Od początku kwietnia środowisko rozgrzewa temat możliwości sprzedaży firmy Solaris. Teraz po raz pierwszy oficjalnie do tej kwestii odniósł się zarząd firmy. – Chcemy rozwijać i rozbudowywać firmę. Sprawdzamy w tym momencie różne możliwości. Ale chcę jasno podkreślić, że utrzymamy markę, utrzymamy zatrudnienie – mówi Zbigniew Palenica, członek zarządu Solarisa. Choć decyzji jeszcze nie ma, to jak się jednak dowiedzieliśmy, nie jest wykluczona sprzedać pakietu większościowego, "jeśli znajdzie się dobry inwestor".
Na początku kwietnia pojawiły się
informacje o możliwości sprzedaży firmy Solaris Bus & Coach. Według nieoficjalnych informacji możliwe są dwa warianty. Jeden z nich zakłada, że firma zostałaby kupiona przez zagraniczny podmiot. Kilka firm ma badać kondycję finansową firmy. Druga możliwość zakłada udział Polskiego Funduszu Rozwoju. Decyzja w tej sprawie miałaby zapaść na przełomie maja i czerwca.

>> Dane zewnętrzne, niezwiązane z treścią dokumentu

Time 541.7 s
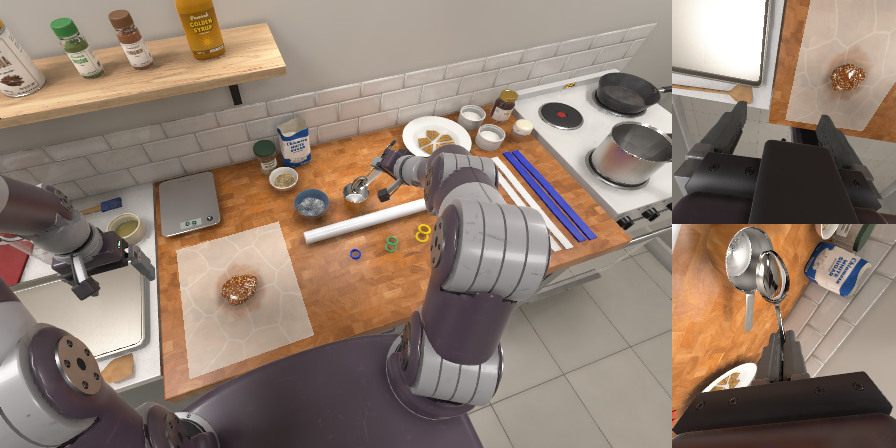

Do informacji o sprzedaży Solarisa po raz pierwszy publicznie odniósł się zarząd firmy. – Chcemy rozwijać i rozbudowywać firmę. Sprawdzamy w tym momencie różne możliwości. Ale chcę jasno podkreślić, że utrzymamy markę, utrzymamy zatrudnienie i utrzymamy naszą produkcję w fabryce – mówi Zbigniew Palenica, członek zarządu Solarisa.

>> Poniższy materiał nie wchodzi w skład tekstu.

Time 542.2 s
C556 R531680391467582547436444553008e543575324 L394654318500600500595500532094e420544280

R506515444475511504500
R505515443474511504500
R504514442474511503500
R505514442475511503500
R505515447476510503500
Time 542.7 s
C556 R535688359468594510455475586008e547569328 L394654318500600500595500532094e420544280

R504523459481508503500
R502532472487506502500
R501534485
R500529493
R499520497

Jak dodaje Palenica, państwo Olszewcy zbudowali firmę od zera. – Przez te wszystkie lata dostawali wiele ofert od różnych firm, które chciały z nimi współpracować. Teraz, gdy pan Olszewski jeździ na wózku inwalidzkim, doszli do wniosku, że warto rozważyć różne możliwości – wyjaśnia Palenica. Podkreśla, że na razi żadna decyzja nie zapadła. Jak się jednak dowiedzieliśmy, nie jest wykluczona sprzedać pakietu większościowego, "jeśli znajdzie się dobry inwestor".

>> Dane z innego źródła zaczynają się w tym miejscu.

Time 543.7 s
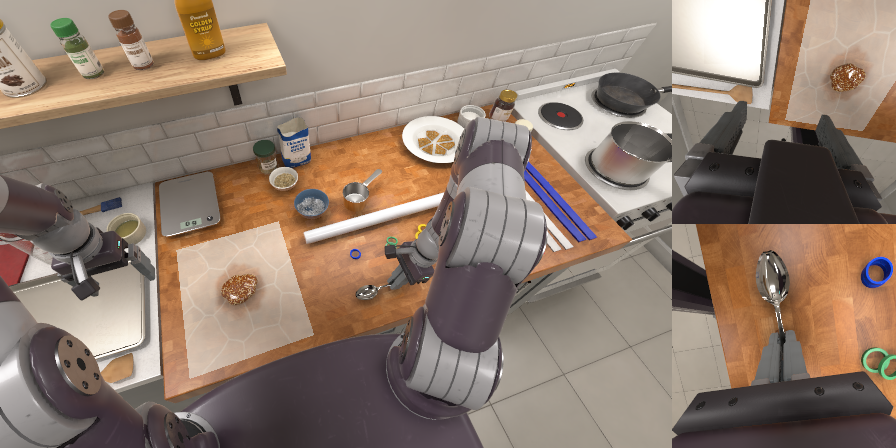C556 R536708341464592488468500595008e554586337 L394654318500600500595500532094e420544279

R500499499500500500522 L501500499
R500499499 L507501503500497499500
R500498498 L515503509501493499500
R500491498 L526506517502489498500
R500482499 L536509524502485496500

W zeszłym roku Solaris wyprodukował 1397 autobusów. 445 pojazdów sprzedano w Polsce, a resztę za granicą, z czego najwięcej trafiło do Włoch (225), Niemiec (200) i Norwegii (109). Przychód wyniósł 1,85 mld zł. Firma chwali się, że już 15. rok z rzędu jest liderem nad Wisłą. W tym roku firma zapowiada produkcję łącznie 1500 pojazdów.